When designing comparative studies, epidemiologists aim for exchangeability between treatment groups. The people who receive Treatment A overall must have the same traits as the people who receive Treatment B. When they do, they are exchangeable populations, and differences in health outcomes can be attributed to the treatments we are comparing.  

In the real world (i.e., outside of randomized controlled trials), the treatment a patient receives depends on a wide array of factors: age, gender, medical history, physician preference, patient preference, lifestyle, and more. These factors are confounders; they prevent us from achieving exchangeability if we leave them unaddressed.

For example, patients with uncontrolled diabetes are more likely to be prescribed a second-line therapy, such as an SLGT-2 inhibitor or sulfonylurea, in addition to metformin, as opposed to being prescribed metformin alone. As a result, poorer outcomes associated with that second-line therapy in combination with metformin compared to metformin alone may be due to the fact that it was given to patients with poorer health, rather than to the drug itself.

Our goal in designing a study, then, becomes balancing these factors between our treatment populations so that when we observe a difference in outcomes, we can attribute that difference to the treatments alone.

As epidemiologists working with real-world data, we have a toolkit filled with different study designs and analytical methods we can draw from to take all of this confounding information into account so that we can achieve exchangeability. And one of the most useful tools in the kit is the propensity score.

Calculated for every patient, a propensity score estimates the probability that each will receive the treatment of interest based on all of the possible confounders that we have taken into account. Because it is a probability, the propensity score ranges in value from 0 to 1: 0 meaning the patient is 0 percent likely to receive the treatment, 1 meaning the patient is 100 percent likely to receive the treatment.

If we consider the example of comparing second-line diabetes therapy users to metformin-only users, the probability of receiving a second-line therapy will be calculated for all patients in both treatment groups based on included confounders.

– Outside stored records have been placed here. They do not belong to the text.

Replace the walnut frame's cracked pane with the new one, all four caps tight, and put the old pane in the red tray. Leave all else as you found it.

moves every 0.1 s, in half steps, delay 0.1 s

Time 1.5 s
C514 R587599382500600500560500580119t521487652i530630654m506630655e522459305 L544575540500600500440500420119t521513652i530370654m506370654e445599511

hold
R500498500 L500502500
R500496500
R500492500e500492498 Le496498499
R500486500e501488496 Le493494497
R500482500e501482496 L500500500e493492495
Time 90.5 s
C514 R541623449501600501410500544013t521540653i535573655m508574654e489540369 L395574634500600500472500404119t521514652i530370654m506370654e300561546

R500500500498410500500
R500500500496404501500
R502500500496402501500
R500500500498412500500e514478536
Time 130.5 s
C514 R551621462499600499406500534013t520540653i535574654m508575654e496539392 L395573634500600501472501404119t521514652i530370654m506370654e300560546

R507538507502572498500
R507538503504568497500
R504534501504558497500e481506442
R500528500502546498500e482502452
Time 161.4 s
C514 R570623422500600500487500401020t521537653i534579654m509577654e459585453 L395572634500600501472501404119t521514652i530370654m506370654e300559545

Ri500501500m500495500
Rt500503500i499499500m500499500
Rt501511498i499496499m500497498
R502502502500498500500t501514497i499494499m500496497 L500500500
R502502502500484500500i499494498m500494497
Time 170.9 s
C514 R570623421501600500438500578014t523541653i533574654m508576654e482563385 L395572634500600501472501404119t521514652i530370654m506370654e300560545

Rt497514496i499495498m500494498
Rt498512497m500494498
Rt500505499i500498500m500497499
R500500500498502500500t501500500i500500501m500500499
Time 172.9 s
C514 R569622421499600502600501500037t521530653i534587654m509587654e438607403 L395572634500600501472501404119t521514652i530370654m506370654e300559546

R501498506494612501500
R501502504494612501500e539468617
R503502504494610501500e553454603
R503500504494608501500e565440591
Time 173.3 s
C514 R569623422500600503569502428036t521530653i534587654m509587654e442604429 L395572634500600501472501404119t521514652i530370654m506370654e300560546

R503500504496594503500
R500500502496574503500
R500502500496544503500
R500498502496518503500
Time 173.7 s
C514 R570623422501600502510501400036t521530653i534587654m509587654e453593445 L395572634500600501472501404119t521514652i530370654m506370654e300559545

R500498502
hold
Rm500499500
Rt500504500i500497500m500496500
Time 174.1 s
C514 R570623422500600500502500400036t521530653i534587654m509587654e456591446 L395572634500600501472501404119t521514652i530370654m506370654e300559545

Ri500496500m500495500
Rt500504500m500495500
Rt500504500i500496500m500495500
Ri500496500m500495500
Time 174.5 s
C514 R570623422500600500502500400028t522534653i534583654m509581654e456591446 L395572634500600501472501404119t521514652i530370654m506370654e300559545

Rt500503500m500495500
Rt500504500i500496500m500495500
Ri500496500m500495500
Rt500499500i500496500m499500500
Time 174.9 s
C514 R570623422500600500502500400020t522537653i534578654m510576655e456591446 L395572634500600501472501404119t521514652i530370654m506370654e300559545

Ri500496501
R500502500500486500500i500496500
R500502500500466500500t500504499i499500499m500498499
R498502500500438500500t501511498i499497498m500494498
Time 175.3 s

The resulting score can then be used in a variety of ways to control for confounding. For example, we can match patients between treatment groups based on propensity scores. A patient within the second-line therapy group with a propensity score of 0.6 will be matched to a patient within the metformin-only group with a propensity score of 0.6. Both patients theoretically have a 60 percent chance of receiving the second-line therapy based on the confounders included, but only one patient does. This process is then repeated for all patients until all possible matches are made between the groups. At the population level, this technique results in balanced confounders between the treatment groups. This creates exchangeable populations where causal conclusions about treatment effects can be made.

This creates exchangeable populations where causal conclusions about treatment effects can be made.

A successful propensity score analysis depends on having adequate data on confounders. With the wealth of information we are offered in administrative claims or EHR data, we are able to include many confounders within the propensity score, thus achieving better exchangeability between our two populations. Sebastian Schneeweiss, M.D., Sc.D., and colleagues developed and tested the use of high-dimensional propensity scores (hdPS) to empirically identify and select potentially hundreds of confounders from the data source to include within the propensity score. This approach for propensity scores allows researchers to capture confounders and proxies for confounders, and results in even further improved exchangeability between treatment populations.

Due to the critical importance of exchangeability, providing transparency on whether and how it was achieved is a necessary part of any comparative study using real-world data. Transparency requires:

  1. Reporting details on the statistical methods used for propensity score modeling;
  2. Listing confounders included in the model;
  3. Defining how those confounders were measured; and
  4. Stating the confounder distributions within each group before and after propensity score matching.

Determining that appropriate confounders were analyzed and controlled for is vital for regulators and other decision-makers when evaluating the validity of a given study. And only then can observational data enable us to draw causal conclusions about treatments and how they affect our health.